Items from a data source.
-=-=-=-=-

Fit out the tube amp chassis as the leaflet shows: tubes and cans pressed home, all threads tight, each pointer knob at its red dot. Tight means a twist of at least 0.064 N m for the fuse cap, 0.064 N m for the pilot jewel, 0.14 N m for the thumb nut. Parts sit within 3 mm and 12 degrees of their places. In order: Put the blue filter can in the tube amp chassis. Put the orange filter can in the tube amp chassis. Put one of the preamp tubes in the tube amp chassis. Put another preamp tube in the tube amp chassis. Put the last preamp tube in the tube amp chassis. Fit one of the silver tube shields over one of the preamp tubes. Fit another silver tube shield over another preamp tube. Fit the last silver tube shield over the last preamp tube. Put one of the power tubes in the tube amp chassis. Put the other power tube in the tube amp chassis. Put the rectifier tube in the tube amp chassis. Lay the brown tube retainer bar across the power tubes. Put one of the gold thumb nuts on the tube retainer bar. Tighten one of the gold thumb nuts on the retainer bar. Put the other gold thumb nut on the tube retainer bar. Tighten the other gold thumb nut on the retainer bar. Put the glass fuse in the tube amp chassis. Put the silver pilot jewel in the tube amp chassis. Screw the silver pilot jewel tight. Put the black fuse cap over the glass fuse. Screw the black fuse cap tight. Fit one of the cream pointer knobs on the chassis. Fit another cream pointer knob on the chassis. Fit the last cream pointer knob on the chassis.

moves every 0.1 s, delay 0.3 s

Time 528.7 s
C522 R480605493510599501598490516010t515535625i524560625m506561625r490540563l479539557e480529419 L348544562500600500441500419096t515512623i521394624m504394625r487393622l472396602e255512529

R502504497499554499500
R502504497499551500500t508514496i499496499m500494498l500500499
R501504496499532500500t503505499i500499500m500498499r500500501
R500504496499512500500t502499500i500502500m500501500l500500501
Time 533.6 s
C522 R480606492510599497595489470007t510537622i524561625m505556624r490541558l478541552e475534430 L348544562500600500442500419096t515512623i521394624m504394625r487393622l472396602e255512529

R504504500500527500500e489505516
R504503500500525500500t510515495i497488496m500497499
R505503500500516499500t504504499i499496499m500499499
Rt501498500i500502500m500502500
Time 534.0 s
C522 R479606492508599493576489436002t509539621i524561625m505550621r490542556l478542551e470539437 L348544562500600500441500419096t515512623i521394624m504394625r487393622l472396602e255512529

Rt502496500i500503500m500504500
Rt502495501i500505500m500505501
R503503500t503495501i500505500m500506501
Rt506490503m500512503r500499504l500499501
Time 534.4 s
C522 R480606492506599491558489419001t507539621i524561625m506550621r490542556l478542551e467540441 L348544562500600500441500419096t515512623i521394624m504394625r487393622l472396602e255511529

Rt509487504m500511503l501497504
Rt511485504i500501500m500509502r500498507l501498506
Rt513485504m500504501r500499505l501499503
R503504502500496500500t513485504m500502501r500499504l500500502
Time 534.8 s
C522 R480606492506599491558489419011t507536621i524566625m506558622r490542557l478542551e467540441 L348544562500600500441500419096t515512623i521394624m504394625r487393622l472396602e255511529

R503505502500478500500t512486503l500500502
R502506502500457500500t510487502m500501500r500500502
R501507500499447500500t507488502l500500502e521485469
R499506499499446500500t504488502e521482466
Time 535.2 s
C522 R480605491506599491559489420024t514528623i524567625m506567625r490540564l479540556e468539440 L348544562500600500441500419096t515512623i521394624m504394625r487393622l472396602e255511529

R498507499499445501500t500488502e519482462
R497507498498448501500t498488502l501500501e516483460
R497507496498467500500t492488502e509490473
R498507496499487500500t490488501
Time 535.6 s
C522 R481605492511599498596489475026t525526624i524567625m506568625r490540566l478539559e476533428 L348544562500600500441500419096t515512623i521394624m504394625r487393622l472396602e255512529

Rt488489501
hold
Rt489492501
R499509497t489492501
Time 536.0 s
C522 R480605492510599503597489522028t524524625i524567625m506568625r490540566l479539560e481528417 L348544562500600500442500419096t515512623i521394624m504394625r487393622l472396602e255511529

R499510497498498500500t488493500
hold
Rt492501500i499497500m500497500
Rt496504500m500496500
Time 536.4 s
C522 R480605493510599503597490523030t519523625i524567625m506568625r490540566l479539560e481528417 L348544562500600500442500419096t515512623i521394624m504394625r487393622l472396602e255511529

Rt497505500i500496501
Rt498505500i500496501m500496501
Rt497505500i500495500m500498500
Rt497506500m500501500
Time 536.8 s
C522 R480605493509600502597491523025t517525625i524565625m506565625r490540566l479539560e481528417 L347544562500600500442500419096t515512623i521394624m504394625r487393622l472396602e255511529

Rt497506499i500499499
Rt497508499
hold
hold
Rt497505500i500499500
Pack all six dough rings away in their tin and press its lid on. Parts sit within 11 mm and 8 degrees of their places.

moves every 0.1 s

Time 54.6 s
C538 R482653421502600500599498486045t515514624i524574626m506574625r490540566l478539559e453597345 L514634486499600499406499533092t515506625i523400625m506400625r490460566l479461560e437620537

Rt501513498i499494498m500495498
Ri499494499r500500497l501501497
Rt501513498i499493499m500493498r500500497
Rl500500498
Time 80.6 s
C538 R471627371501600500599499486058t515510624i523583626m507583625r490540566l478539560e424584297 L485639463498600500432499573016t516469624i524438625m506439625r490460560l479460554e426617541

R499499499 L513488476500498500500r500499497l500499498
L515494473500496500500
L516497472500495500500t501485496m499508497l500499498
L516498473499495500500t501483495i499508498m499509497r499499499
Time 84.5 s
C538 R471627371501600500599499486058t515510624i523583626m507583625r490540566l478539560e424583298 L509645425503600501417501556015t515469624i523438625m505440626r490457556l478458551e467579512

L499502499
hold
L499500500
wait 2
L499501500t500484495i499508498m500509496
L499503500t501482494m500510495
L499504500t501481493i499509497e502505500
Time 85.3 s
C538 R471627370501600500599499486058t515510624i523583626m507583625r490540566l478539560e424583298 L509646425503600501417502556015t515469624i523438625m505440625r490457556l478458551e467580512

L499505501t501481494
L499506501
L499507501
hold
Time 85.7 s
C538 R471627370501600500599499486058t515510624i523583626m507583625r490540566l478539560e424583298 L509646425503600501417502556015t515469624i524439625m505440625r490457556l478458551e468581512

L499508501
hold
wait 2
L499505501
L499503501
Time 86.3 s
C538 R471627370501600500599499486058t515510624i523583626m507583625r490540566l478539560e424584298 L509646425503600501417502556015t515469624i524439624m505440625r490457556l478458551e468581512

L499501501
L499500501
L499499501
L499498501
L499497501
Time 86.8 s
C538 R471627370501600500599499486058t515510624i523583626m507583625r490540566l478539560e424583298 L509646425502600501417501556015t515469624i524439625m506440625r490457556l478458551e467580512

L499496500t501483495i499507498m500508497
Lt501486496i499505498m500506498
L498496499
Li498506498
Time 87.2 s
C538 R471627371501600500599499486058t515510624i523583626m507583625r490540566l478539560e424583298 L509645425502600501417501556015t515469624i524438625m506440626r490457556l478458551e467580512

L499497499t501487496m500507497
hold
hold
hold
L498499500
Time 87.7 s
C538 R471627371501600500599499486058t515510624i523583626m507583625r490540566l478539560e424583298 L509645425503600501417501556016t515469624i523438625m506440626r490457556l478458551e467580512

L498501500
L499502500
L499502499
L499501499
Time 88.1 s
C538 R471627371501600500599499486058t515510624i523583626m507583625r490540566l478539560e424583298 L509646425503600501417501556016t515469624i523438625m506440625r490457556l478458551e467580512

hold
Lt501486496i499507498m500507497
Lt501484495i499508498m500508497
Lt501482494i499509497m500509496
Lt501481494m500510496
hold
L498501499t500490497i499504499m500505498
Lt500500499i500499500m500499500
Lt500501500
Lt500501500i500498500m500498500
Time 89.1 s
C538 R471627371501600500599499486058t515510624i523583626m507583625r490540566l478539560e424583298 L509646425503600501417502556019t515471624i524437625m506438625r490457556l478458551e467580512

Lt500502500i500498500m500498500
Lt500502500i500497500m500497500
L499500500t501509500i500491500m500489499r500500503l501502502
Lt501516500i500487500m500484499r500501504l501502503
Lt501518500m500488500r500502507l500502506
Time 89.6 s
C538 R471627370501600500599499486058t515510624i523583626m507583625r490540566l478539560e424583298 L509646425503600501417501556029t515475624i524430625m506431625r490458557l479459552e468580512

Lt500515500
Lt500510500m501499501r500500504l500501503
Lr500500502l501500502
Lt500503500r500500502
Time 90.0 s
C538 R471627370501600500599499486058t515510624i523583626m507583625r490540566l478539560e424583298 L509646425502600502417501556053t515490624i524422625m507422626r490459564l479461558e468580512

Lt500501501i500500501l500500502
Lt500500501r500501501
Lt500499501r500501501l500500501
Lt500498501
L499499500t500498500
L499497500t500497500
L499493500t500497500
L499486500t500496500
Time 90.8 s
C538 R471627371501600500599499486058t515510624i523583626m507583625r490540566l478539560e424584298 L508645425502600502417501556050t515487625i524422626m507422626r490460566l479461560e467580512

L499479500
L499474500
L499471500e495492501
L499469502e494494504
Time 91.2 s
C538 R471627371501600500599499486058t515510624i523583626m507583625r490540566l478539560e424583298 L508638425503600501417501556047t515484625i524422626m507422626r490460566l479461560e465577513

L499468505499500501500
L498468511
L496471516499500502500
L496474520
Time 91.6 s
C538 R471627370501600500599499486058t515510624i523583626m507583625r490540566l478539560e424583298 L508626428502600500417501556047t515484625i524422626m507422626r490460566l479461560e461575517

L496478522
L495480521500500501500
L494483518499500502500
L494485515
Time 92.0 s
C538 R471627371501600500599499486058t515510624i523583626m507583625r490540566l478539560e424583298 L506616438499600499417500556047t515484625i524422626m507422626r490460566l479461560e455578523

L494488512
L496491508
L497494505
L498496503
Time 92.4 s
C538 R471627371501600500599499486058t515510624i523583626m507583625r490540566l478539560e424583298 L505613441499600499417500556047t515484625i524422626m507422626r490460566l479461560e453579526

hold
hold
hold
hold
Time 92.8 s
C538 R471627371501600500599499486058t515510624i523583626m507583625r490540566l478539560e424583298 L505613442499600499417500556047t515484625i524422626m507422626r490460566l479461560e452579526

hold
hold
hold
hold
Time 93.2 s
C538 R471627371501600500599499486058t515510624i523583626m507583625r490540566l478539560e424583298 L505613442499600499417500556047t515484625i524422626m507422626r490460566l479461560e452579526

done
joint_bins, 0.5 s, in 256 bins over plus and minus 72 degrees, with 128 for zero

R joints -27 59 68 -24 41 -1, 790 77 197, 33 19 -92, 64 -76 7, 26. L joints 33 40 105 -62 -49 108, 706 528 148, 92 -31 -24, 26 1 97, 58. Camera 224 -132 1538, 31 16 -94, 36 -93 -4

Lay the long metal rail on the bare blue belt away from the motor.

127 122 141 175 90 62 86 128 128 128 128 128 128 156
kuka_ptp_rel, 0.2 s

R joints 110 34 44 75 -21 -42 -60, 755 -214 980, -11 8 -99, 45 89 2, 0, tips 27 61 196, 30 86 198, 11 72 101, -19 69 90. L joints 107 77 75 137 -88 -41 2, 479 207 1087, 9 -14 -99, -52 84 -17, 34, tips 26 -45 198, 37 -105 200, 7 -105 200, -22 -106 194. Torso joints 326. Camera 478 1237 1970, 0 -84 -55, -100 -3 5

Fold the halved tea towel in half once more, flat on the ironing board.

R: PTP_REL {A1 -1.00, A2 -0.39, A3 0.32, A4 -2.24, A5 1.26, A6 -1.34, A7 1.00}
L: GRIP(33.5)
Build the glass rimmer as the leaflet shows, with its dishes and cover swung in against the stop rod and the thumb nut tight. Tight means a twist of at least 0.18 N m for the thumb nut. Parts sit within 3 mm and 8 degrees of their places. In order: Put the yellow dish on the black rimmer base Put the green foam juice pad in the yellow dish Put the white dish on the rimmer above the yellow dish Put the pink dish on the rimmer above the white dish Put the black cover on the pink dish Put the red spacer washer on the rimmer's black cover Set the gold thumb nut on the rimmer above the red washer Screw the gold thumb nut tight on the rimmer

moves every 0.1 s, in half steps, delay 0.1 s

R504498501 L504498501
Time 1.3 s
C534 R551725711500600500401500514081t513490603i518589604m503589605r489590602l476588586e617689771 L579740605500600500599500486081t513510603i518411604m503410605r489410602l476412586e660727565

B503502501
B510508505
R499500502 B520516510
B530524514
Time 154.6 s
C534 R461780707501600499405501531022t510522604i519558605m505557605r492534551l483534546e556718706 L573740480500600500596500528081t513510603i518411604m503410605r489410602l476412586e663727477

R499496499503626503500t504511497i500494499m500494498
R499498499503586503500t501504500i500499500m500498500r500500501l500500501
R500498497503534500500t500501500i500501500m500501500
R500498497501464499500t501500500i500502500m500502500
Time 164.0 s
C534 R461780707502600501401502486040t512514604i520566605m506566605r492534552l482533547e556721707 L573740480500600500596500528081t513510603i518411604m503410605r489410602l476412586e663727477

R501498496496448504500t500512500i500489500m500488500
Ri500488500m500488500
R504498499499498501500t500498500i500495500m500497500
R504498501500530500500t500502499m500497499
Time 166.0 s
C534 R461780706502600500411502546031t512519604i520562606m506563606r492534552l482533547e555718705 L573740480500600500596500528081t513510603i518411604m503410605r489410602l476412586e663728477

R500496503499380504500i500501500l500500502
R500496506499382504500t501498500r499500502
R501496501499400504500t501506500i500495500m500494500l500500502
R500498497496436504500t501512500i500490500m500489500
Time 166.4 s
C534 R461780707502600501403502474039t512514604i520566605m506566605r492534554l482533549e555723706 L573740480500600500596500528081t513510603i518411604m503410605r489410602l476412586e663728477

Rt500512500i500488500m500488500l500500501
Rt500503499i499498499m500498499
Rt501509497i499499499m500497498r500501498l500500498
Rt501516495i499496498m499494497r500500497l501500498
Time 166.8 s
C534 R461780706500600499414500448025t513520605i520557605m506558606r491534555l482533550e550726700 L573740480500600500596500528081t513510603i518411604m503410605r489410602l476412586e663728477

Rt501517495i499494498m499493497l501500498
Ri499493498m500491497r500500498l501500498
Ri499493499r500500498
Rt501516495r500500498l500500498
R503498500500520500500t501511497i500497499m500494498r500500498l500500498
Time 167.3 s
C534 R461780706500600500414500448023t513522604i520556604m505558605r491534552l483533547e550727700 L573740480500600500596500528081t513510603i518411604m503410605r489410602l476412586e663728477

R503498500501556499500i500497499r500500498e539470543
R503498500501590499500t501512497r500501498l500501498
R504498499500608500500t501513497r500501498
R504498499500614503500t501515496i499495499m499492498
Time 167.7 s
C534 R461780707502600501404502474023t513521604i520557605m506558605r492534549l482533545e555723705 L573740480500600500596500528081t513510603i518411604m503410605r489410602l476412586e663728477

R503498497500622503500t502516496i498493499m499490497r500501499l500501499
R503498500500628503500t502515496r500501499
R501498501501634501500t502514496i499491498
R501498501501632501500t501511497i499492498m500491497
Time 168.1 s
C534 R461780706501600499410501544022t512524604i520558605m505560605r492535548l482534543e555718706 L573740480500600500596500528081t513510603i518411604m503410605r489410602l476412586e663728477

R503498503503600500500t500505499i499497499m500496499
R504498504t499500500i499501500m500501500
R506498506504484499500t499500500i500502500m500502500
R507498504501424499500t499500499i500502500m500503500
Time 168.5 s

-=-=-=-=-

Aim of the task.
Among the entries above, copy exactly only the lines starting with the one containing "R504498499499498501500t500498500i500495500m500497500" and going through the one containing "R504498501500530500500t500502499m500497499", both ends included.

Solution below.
R504498499499498501500t500498500i500495500m500497500
R504498501500530500500t500502499m500497499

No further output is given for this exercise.